How to Lose Your MacBook Air!?
The MacBook Air: Here, There, Everywhere...Nowhere?
Washington Post columnist Steven Levy may have accidentally thrown away his brand-new MacBook Air - or maybe not. He's just not sure. In today's "The Technologist" column, "Vanished into Thin Air," Levy reports the details of his unsuccessful search for his MacBook Air. His prime theory: it may have been mixed up in a pile of newspapers and accidentally recycled!
Why I'm Buying His Theory
Although Mrs. Levy (who is apparently responsible in the Levy household for clearing away Mt. Newspaper when it gets too high) isn't buying the theory, I do.
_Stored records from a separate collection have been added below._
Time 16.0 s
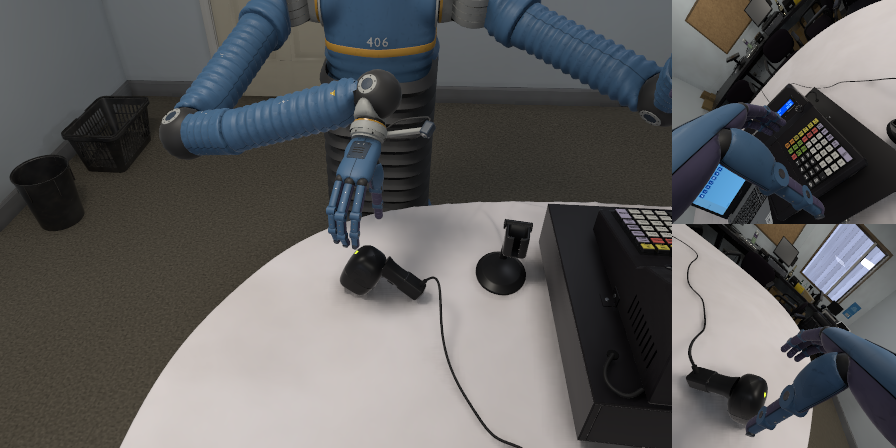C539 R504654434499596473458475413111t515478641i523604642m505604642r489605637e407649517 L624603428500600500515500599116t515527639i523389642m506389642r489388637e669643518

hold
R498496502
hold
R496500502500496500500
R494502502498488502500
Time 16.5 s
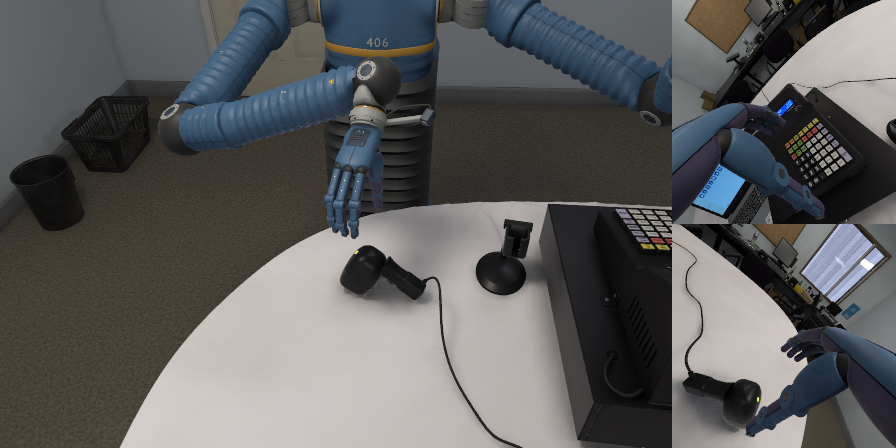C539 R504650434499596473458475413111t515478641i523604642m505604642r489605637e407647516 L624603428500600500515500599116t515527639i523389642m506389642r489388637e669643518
I remember a business trip I took to Washington, DC in the mid-1990s. I brought a couple of railroad magazines and the Washington Post back to my hotel room one evening. After enjoying the magazines and finding out what was happening in the nation's capital, I piled the whole shebang together and left it for the hotel cleaning staff to haul it away the next morning. They did their work with efficiency - but only after I came back to the room the next evening did I remember that my magazines had also gone out with yesterday's news. Ouch!
When you figure that a MacBook Air is about the thickness of two or three typical magazines, I think Levy's theory is all too plausible.
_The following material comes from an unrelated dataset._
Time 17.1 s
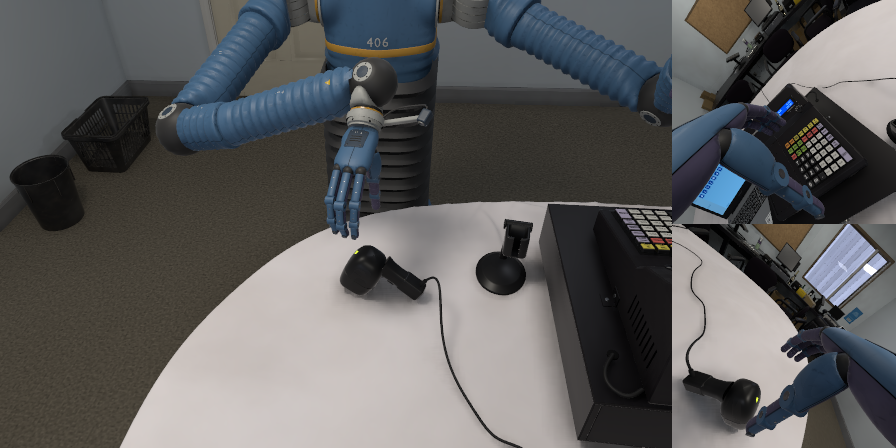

So, How Can You Avoid Losing Your MacBook Air?
The comment thread on the Endgadget review of the MacBook Air back in January reveals that a number of potential users have also wondered how easy it would be to lose one. So, what can you do? Here are a few random suggestions:
- - Install an RFID tracking system in your home or office. The University of Washington - Seattle is currently testing RFID for tracking students and their belongings. Of course, now you need another computer to keep track of your MacBook Air!
- - Don't fly commercially with your MacBook Air unless you don't mind missing your preferred flight. Blogger Michael Nygard's MacBook Air baffled TSA airport security recently. Its lack of a hard disk and ultra-thin form factor had some of the less-technologically astute guardians of the airways convinced it was a mysterious "device," not a real laptop.
- - Don't use the Mac-"recommended" manila envelope to store your MacBook Air. As the 123SortIt.com website recommends:
Avoid using manila envelopes for storing items in a filing cabinet, except in the case of maintaining past tax records. A manila envelope for any other reason means "out of sight, out of mind." (emphasis added)
- - If you insist on using an envelope to store your MacBook Air, don't mix it up with the envelope you're using for your Nintendo DS.
- - Don't leave your MacBook Air in front of a powerful fan. How powerful a fan would it take to send a MacBook Air on a short one-way trip? I don't know - but I'm waiting for the first announcement of test results.
But seriously, folks, it sounds as if the best way to avoid losing a MacBook Air is to make sure it has a place to go when you're done using it - and gets put back there every time. After all, most of us aren't as lucky as Steven Levy; his employer's ponying up for another MacBook Air!